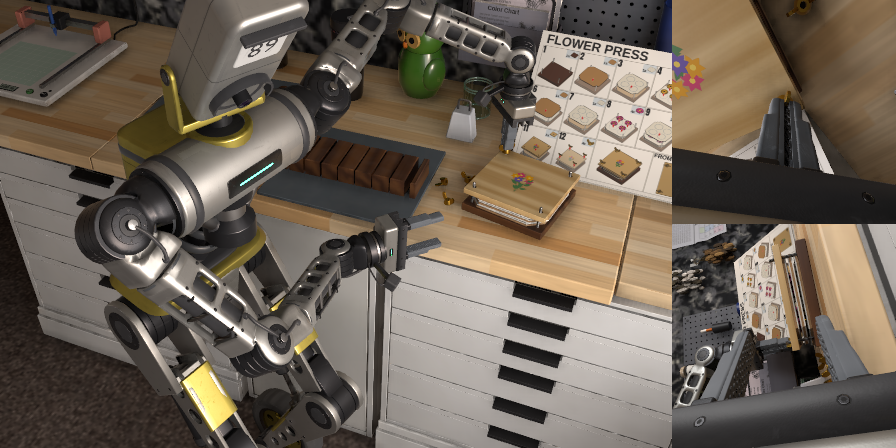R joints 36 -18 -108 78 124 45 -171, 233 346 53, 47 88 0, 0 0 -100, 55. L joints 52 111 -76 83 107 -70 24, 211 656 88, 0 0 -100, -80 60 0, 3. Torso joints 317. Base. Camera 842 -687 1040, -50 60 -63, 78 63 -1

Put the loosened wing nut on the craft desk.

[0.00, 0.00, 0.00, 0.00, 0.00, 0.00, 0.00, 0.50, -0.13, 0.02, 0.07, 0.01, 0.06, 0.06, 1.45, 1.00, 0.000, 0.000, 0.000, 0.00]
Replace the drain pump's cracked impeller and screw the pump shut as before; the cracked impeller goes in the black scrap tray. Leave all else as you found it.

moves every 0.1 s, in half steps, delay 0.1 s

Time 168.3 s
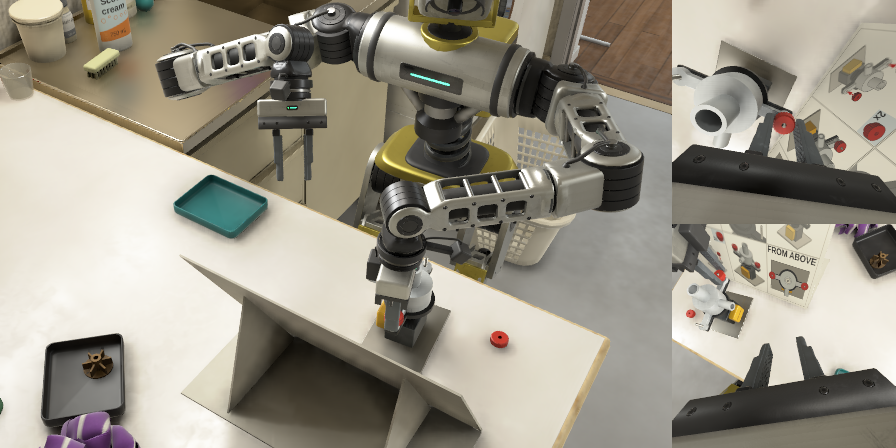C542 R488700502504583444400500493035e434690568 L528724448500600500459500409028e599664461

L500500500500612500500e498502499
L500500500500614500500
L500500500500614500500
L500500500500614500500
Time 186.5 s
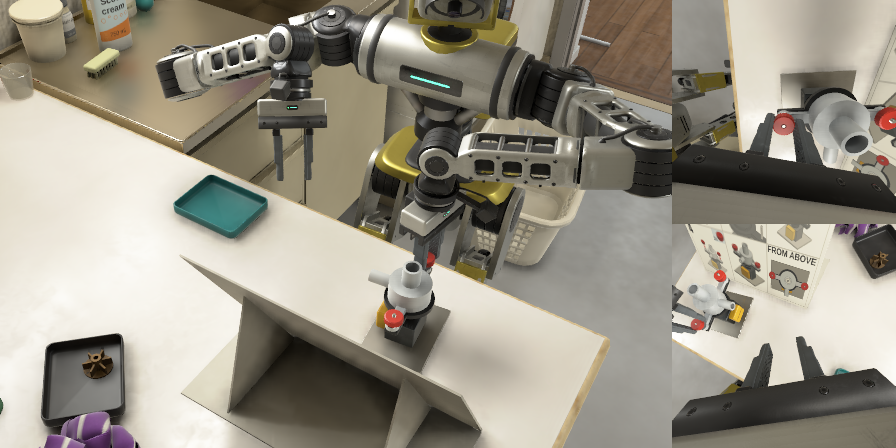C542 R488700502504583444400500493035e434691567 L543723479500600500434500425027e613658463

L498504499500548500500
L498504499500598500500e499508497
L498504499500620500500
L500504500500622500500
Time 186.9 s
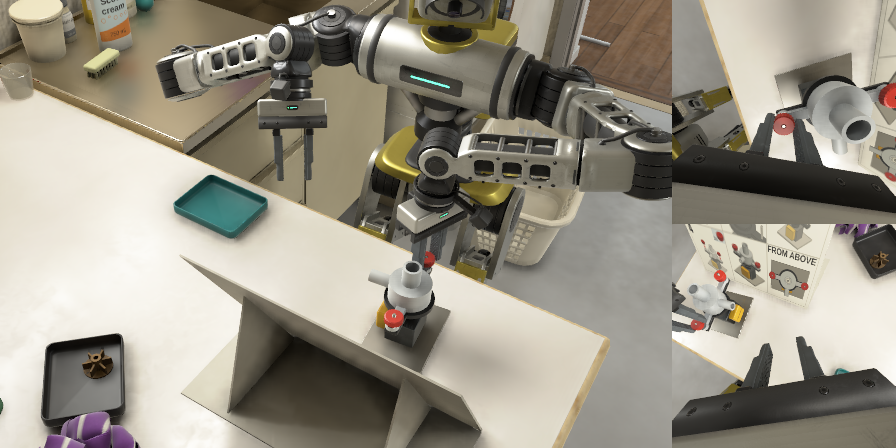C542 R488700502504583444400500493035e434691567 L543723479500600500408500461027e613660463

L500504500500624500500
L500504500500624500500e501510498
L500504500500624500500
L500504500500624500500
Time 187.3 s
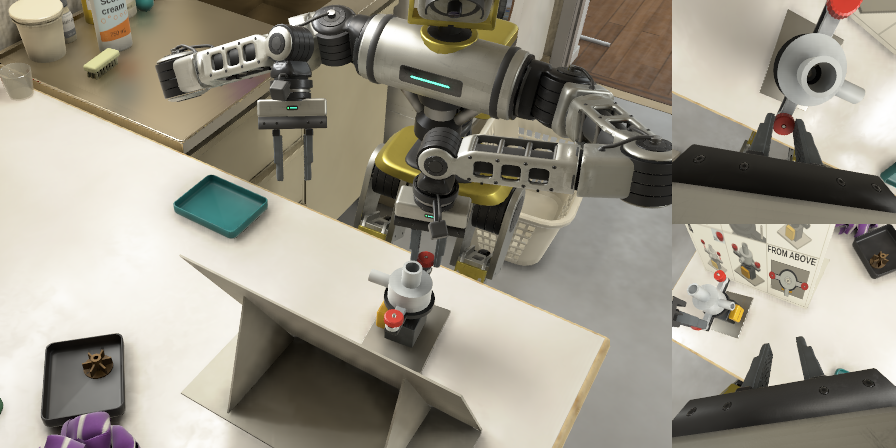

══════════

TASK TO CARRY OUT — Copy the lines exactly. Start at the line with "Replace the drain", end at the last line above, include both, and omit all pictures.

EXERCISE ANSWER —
Replace the drain pump's cracked impeller and screw the pump shut as before; the cracked impeller goes in the black scrap tray. Leave all else as you found it.

moves every 0.1 s, in half steps, delay 0.1 s

Time 168.3 s
C542 R488700502504583444400500493035e434690568 L528724448500600500459500409028e599664461

L500500500500612500500e498502499
L500500500500614500500
L500500500500614500500
L500500500500614500500
Time 186.5 s
C542 R488700502504583444400500493035e434691567 L543723479500600500434500425027e613658463

L498504499500548500500
L498504499500598500500e499508497
L498504499500620500500
L500504500500622500500
Time 186.9 s
C542 R488700502504583444400500493035e434691567 L543723479500600500408500461027e613660463

L500504500500624500500
L500504500500624500500e501510498
L500504500500624500500
L500504500500624500500
Time 187.3 s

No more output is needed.